What does my offer result from and why do I suggest half?

The bill is simple:

• You have the right knowledge and the code that allows you to reach these spaces - 50%
• I have equipment on which your code will reach there soonest - 50%

Honestly true? :-)

The obligation applies to EVERY space 105, which has outgoing transactions (i.e. simply - using this method).
If anyone is interested - I give contact to me: zielar (at) poczta (dot) fm

If someone does not have a ready code, and has knowledge on the subject of "what is what" in the code I presented earlier - I will also be able to repay you in a decent manner if I stick this code myself thanks to this knowledge :-)

And I will summarize my decision on this offer briefly and clearly:
"it's better to get half a reward than not get it all!"

This program has only academic value //
I will not sell the source code! sory

maybe I'll make it public at the end of the pazzul challenge.

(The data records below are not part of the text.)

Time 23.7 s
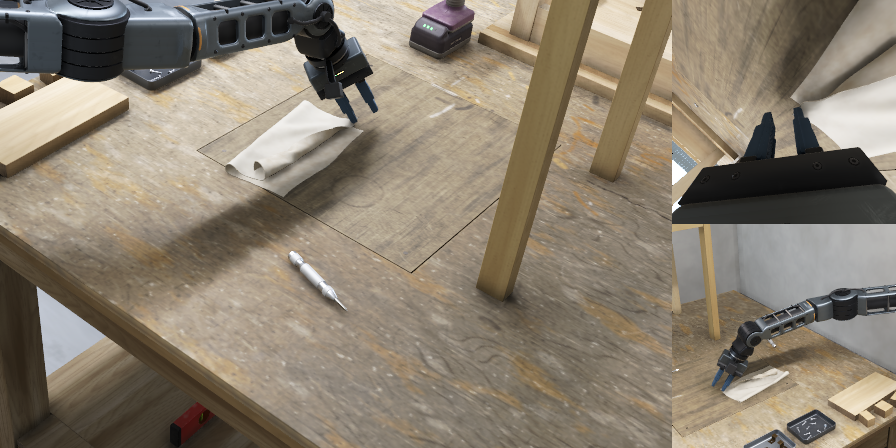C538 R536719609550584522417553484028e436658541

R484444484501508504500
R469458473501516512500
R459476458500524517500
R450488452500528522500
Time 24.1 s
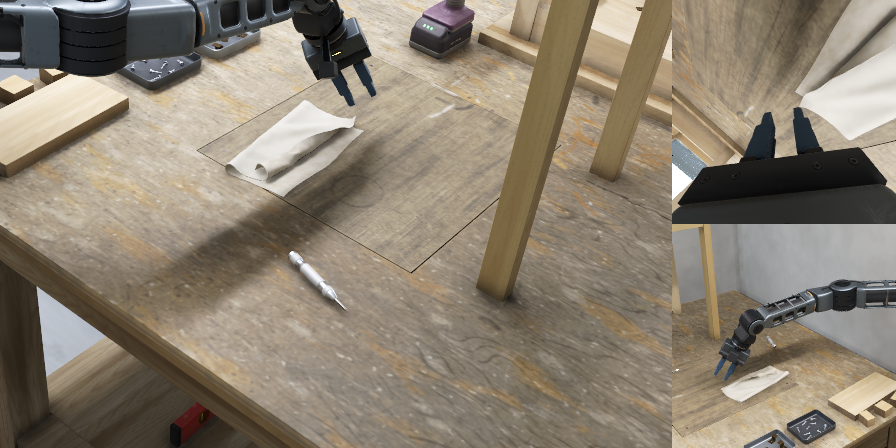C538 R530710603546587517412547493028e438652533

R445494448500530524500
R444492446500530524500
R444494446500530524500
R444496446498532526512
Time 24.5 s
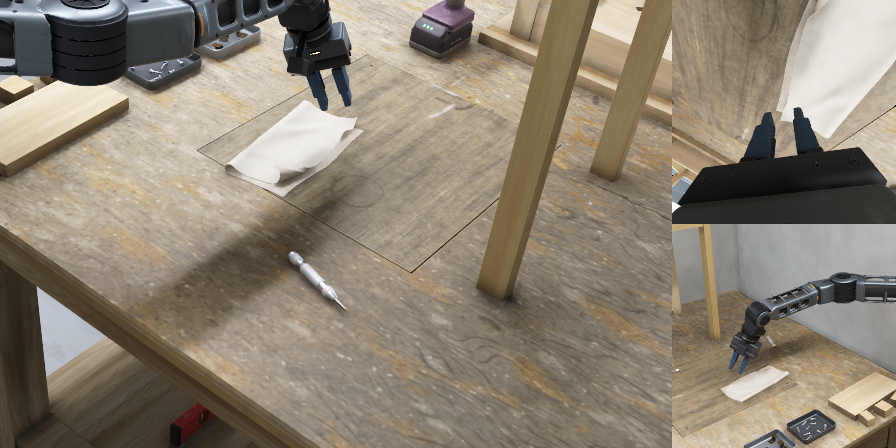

100 pieces of GPU Tesla  it does not make sense
1 Cuda 10 gpu is enough for the program

Best regards
David Sunfellow

drotika = David Sunfellow   

[zielar]

Another fake. It's some child who is having fun and looking for gullible people. In previous statements, there was never a footer with greetings and a signature.
Greetings,
Santa Claus

[BurtW]

The x coordinate and y coordinate are both binary numbers in the range 2²⁵⁶.

the max is also a little bit less than 2²⁵⁶ but unlike private keys the max is defined by P (the prime) not N (the curve order)

After reading over the description of Pollard's kangaroo algorithm I think I understand it enough to be able to explain it to my 13 year old daughter so she can write the code as a fun educational exercise.  She is always looking for a good subject for her next science fair project and I think this would make a good one.

I have some questions about the PRF that someone might be able to answer.  

The only requirements listed in the article above are:

1) The PRF must map the finite cyclic group to "a set S of integers"
2) The PRF must be able to be changed in order to select a different S in order to create subsequent "kangaroos"

Since the length of the pseudorandom sequence is not specified I assumed 256 bits, is that reasonable?

So, it seems to me that f(X) = SHA256(X || nonce) where X is the binary representation of the the point X, || represents the concatenation operation, and the nonce is selected from a TRNG or is simply incremented would do the trick.

However this seems to be overkill and we want to do this as fast as possible.

Another option that comes to mind is to just define f(X) = (X + nonce) where X is the binary representation of the compressed form of X and the nonce is selected from a TRNG or is simply incremented.

What PRF is generally used?

Now that I think about this I think the science fair project could be something along the lines of measuring the conversion speed of various PRFs and PRF modification algorithms.  The data set would be all the cracked addresses in this thread, the independent variable would be various PRFs and different ways of modifying them to produce the next "kangaroo", and the dependent variable would be the total time it takes to re-crack all the known cracked addresses listed in this thread.